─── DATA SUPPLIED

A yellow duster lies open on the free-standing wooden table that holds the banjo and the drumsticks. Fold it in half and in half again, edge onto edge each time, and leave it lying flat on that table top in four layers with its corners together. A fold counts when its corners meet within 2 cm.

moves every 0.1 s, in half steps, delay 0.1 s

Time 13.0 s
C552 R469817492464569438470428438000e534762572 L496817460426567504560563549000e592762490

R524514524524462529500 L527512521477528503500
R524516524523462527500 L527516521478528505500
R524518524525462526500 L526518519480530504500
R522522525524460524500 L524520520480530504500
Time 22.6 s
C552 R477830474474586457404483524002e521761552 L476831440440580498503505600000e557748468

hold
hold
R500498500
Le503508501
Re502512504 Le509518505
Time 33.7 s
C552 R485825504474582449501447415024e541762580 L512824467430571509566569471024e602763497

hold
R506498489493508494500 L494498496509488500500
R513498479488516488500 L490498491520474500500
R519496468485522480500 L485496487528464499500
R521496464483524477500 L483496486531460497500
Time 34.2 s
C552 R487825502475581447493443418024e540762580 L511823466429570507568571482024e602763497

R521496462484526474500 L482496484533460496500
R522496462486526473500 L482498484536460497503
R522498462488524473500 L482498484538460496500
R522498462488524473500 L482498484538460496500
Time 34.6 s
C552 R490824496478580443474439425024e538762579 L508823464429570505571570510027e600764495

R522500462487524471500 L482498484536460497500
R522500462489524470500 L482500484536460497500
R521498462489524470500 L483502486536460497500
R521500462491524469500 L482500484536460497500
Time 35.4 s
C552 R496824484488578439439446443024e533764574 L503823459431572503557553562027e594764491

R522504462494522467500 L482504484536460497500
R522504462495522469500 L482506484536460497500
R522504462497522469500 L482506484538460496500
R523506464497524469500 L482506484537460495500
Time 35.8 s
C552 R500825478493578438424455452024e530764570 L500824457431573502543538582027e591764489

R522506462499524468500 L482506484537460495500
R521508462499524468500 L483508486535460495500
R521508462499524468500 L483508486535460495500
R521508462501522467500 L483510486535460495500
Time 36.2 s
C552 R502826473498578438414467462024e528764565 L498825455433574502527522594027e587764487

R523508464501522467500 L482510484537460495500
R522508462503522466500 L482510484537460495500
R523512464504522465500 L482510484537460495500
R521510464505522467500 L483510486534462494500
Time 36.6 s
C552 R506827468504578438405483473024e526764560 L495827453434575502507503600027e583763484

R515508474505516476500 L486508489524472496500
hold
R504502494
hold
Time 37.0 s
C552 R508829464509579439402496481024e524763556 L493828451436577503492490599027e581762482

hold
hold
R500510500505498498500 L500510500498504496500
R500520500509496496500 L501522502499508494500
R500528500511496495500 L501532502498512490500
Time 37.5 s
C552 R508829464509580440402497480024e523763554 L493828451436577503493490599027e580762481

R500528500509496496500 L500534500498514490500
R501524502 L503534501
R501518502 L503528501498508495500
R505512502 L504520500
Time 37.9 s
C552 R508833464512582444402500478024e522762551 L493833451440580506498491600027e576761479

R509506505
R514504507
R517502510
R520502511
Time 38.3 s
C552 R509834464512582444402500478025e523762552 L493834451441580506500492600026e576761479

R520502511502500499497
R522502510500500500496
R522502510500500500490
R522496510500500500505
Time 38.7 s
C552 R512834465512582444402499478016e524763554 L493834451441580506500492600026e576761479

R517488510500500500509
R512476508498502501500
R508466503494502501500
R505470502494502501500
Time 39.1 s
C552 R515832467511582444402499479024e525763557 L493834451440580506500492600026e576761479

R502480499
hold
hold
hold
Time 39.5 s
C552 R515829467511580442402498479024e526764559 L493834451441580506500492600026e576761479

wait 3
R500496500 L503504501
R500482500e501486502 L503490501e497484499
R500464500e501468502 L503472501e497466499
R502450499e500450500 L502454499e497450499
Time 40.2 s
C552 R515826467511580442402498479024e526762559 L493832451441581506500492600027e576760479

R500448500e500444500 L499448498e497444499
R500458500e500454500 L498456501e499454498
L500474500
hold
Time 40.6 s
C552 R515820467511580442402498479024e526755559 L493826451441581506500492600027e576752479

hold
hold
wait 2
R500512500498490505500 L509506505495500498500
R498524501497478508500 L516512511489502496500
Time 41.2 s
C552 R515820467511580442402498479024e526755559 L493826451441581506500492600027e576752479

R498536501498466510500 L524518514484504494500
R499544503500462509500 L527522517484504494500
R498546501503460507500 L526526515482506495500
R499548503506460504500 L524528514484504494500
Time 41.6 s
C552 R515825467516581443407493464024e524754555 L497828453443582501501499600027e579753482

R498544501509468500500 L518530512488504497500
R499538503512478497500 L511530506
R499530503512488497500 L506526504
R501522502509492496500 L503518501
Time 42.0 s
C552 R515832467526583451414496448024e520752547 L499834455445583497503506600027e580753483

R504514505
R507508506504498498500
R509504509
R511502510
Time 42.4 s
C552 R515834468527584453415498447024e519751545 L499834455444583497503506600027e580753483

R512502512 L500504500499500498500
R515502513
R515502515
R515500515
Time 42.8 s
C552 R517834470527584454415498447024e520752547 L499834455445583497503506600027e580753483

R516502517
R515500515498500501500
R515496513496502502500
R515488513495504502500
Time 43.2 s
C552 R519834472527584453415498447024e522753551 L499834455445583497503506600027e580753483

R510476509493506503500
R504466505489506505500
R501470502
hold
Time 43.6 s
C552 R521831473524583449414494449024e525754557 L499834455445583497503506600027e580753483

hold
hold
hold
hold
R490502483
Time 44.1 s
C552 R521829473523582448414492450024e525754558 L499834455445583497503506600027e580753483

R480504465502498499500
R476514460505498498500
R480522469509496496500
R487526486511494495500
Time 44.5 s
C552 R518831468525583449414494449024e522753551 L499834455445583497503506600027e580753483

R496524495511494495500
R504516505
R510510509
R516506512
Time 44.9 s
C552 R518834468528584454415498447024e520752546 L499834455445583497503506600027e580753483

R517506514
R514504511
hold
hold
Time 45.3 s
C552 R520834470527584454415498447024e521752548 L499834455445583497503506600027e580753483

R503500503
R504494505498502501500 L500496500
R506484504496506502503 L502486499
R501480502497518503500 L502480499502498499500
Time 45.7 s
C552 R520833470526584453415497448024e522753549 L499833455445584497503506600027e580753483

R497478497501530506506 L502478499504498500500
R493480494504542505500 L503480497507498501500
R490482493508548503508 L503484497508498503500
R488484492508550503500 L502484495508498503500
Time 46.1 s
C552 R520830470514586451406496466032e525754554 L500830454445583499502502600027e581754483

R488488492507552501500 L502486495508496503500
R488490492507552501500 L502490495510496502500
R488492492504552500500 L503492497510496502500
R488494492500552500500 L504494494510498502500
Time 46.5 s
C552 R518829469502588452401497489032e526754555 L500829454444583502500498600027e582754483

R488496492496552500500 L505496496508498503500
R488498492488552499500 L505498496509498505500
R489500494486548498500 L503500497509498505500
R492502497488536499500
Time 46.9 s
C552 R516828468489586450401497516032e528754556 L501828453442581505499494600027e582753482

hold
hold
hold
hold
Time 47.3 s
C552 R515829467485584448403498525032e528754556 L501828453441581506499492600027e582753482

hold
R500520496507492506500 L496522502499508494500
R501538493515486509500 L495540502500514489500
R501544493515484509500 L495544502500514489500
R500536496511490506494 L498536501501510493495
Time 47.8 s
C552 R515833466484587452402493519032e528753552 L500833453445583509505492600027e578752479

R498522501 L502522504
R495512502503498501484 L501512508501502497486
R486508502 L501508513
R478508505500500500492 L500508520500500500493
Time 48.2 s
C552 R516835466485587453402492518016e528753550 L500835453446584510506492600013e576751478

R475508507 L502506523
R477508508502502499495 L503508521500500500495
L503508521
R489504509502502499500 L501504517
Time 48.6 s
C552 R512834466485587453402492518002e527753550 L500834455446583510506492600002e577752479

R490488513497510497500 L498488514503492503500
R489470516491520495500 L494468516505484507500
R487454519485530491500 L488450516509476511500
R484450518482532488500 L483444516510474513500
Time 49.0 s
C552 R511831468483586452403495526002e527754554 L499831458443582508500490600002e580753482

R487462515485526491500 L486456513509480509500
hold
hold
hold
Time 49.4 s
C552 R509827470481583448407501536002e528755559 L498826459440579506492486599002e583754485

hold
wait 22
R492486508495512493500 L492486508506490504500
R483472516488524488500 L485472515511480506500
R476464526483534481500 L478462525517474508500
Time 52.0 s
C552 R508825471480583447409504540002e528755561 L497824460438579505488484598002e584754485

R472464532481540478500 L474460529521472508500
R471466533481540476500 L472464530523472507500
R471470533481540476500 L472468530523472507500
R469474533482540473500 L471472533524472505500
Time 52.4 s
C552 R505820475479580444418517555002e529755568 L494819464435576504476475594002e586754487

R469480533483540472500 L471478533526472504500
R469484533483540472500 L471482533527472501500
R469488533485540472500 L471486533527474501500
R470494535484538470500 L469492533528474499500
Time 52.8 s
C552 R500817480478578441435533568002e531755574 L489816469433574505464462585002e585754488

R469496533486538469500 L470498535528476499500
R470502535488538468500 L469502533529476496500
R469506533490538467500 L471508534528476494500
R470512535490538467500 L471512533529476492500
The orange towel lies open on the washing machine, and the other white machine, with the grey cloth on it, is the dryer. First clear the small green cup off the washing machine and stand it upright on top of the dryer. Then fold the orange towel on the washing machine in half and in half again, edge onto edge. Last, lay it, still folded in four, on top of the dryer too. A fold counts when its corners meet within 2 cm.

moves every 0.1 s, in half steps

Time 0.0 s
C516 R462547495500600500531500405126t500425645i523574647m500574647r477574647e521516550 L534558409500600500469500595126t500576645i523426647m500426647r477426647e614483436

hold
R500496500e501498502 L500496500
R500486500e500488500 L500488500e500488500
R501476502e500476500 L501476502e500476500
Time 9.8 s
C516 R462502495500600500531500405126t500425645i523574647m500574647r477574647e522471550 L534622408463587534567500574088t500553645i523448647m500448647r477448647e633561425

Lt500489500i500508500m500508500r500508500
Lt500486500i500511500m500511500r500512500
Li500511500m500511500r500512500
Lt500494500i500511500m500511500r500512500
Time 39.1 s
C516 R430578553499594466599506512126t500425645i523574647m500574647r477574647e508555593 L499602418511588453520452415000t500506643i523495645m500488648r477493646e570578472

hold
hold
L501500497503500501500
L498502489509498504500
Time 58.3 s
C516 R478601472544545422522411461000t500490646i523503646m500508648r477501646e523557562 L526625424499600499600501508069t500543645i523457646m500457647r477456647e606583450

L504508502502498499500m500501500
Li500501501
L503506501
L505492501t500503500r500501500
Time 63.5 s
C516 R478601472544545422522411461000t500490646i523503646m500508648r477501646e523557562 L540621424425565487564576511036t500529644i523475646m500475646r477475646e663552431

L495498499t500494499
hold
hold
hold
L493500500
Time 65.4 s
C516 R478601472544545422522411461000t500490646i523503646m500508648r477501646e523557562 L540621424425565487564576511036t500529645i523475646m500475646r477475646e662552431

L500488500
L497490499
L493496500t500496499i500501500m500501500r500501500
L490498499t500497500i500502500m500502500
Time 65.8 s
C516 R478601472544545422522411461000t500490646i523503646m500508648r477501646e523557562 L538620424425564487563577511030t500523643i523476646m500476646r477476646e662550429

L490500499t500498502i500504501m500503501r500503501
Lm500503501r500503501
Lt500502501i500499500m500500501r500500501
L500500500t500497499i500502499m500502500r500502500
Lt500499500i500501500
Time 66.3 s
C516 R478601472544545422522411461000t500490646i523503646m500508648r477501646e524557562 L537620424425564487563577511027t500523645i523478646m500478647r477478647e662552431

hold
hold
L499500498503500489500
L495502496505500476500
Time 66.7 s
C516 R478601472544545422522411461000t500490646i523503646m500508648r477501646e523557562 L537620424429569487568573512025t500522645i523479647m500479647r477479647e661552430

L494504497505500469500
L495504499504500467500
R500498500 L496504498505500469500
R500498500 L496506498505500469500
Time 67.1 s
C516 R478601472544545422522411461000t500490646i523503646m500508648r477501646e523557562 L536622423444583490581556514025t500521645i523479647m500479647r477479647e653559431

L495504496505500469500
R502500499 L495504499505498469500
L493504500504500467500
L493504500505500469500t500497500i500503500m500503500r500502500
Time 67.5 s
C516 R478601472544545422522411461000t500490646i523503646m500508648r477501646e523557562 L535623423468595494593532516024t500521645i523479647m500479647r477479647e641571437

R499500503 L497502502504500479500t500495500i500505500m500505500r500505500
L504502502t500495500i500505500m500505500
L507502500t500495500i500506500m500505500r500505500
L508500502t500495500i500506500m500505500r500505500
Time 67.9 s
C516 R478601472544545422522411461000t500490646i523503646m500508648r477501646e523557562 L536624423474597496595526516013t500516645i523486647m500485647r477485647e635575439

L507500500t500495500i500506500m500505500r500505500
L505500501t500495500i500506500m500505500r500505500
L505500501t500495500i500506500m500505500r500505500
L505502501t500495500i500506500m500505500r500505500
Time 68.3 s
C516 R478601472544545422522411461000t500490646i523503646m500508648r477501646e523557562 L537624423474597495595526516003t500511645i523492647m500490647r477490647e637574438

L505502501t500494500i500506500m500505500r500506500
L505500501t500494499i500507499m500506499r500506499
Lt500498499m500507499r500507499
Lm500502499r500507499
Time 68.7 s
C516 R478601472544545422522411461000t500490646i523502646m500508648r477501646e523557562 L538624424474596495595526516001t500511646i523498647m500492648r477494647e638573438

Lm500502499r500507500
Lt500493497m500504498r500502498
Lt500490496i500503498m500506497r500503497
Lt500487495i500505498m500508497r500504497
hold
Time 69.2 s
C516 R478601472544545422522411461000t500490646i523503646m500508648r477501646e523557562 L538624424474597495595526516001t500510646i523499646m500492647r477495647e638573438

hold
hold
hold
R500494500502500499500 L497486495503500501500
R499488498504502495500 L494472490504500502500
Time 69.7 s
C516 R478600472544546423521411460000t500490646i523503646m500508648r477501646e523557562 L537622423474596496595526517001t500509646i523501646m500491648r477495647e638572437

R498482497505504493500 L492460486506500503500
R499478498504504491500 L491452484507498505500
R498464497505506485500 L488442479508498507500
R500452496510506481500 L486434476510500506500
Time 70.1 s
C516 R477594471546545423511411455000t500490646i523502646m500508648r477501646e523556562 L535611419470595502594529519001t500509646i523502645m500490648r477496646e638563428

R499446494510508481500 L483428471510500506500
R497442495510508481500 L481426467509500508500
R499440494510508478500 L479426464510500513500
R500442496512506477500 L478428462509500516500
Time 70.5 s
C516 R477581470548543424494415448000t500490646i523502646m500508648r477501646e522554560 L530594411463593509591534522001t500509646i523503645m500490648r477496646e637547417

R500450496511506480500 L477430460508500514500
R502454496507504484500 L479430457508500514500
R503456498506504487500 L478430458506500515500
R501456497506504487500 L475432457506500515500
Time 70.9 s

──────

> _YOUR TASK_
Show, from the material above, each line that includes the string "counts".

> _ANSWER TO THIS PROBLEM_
A yellow duster lies open on the free-standing wooden table that holds the banjo and the drumsticks. Fold it in half and in half again, edge onto edge each time, and leave it lying flat on that table top in four layers with its corners together. A fold counts when its corners meet within 2 cm.
The orange towel lies open on the washing machine, and the other white machine, with the grey cloth on it, is the dryer. First clear the small green cup off the washing machine and stand it upright on top of the dryer. Then fold the orange towel on the washing machine in half and in half again, edge onto edge. Last, lay it, still folded in four, on top of the dryer too. A fold counts when its corners meet within 2 cm.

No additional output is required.